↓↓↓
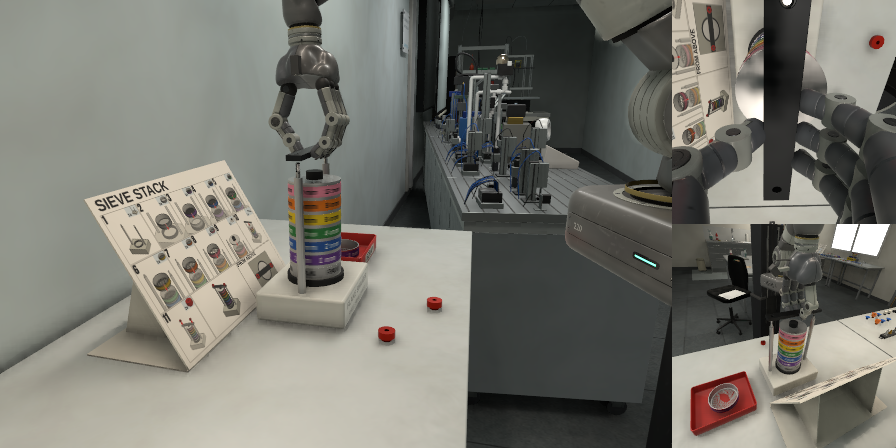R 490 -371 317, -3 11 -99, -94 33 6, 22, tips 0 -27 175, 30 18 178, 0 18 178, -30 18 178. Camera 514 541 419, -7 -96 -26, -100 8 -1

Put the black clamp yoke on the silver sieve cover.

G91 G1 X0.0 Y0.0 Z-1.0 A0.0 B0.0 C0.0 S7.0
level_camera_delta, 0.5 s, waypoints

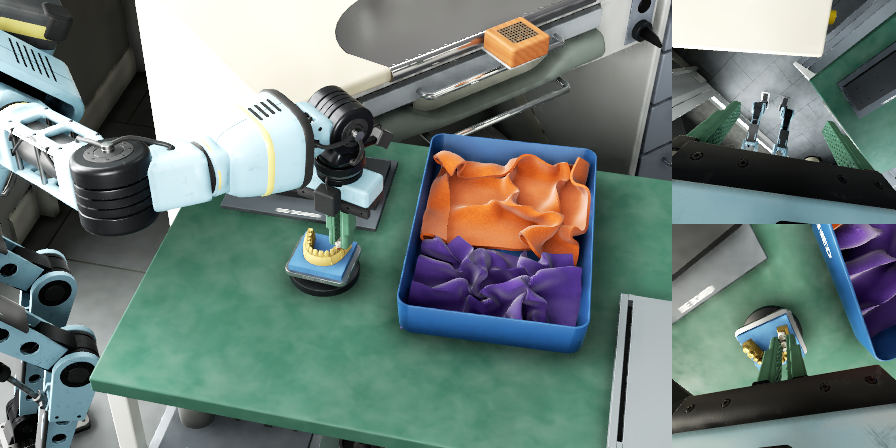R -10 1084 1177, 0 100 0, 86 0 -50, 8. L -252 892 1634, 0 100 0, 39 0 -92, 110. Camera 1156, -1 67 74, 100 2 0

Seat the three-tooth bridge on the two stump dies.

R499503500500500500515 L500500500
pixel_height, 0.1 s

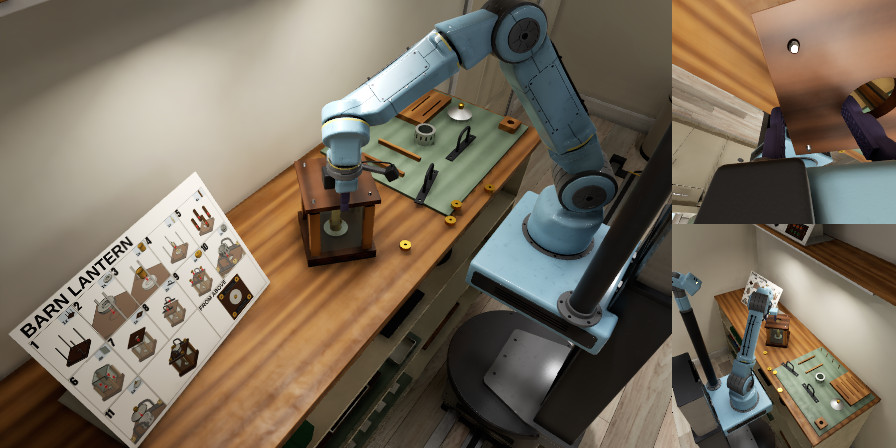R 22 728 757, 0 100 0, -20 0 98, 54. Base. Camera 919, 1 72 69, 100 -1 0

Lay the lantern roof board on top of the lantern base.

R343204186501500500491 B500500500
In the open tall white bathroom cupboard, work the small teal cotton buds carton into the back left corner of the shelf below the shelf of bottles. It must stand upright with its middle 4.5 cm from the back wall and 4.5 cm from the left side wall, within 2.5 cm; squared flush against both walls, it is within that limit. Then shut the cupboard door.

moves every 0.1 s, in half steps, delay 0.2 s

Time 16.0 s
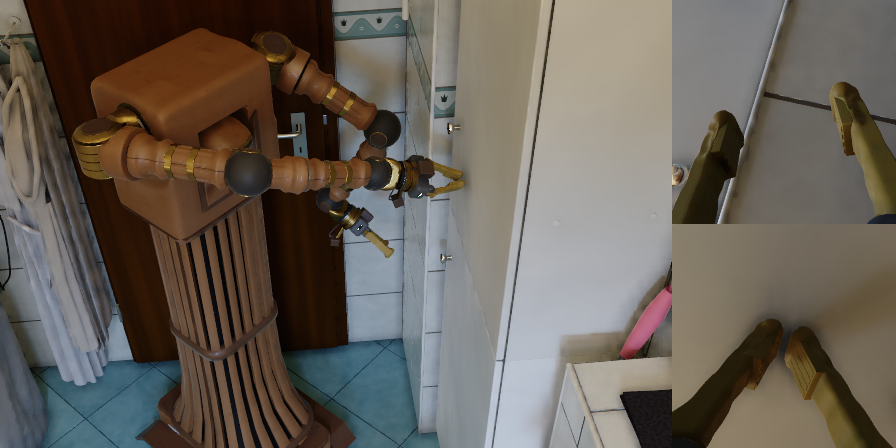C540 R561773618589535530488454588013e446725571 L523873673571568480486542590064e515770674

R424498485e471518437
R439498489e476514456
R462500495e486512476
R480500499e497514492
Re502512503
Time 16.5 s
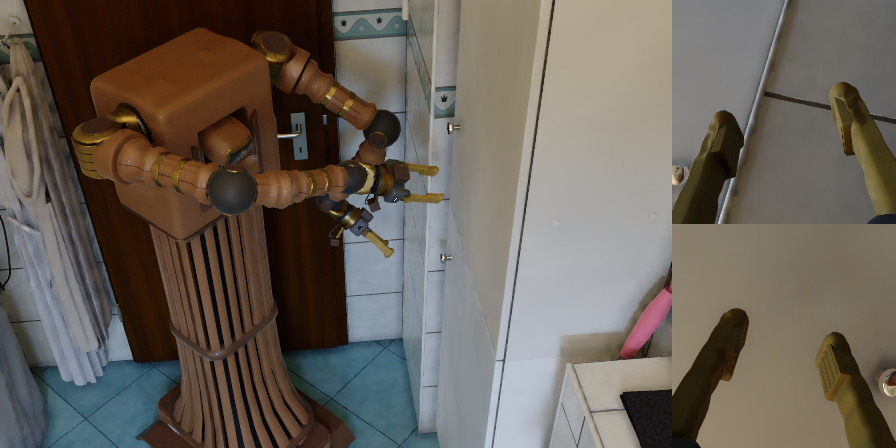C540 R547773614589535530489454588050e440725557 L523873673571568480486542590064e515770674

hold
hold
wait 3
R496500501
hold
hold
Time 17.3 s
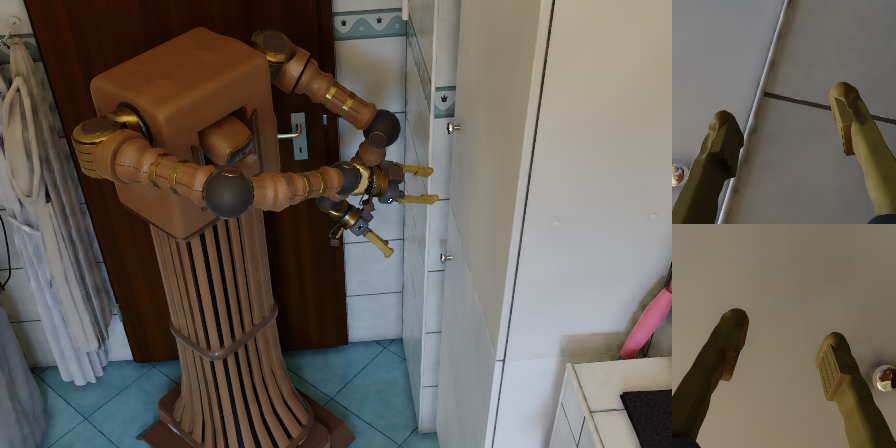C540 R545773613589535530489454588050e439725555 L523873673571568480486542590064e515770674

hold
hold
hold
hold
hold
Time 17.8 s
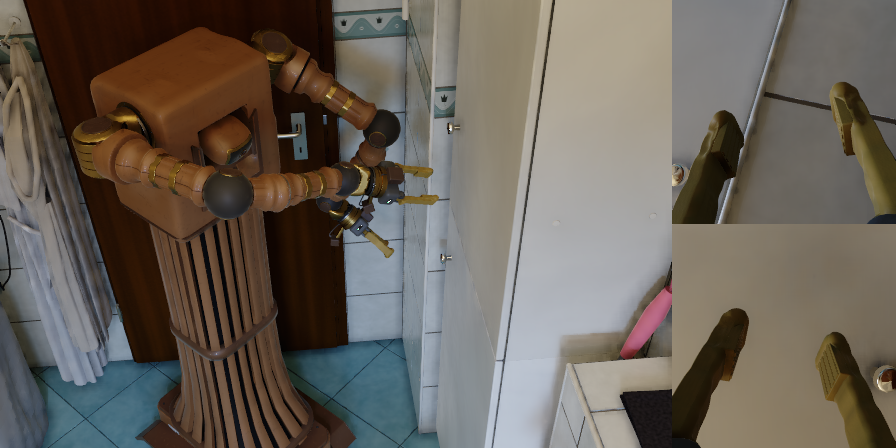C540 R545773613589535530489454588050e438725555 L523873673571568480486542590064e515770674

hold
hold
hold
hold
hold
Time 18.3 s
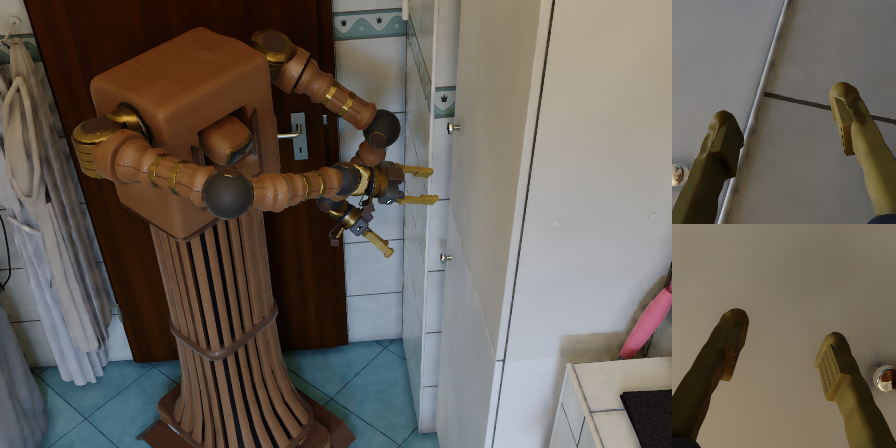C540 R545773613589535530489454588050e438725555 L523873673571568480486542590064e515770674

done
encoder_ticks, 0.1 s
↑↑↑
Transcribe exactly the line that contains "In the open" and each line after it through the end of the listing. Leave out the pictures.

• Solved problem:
In the open tall white bathroom cupboard, work the small teal cotton buds carton into the back left corner of the shelf below the shelf of bottles. It must stand upright with its middle 4.5 cm from the back wall and 4.5 cm from the left side wall, within 2.5 cm; squared flush against both walls, it is within that limit. Then shut the cupboard door.

moves every 0.1 s, in half steps, delay 0.2 s

Time 16.0 s
C540 R561773618589535530488454588013e446725571 L523873673571568480486542590064e515770674

R424498485e471518437
R439498489e476514456
R462500495e486512476
R480500499e497514492
Re502512503
Time 16.5 s
C540 R547773614589535530489454588050e440725557 L523873673571568480486542590064e515770674

hold
hold
wait 3
R496500501
hold
hold
Time 17.3 s
C540 R545773613589535530489454588050e439725555 L523873673571568480486542590064e515770674

hold
hold
hold
hold
hold
Time 17.8 s
C540 R545773613589535530489454588050e438725555 L523873673571568480486542590064e515770674

hold
hold
hold
hold
hold
Time 18.3 s
C540 R545773613589535530489454588050e438725555 L523873673571568480486542590064e515770674

done
encoder_ticks, 0.1 s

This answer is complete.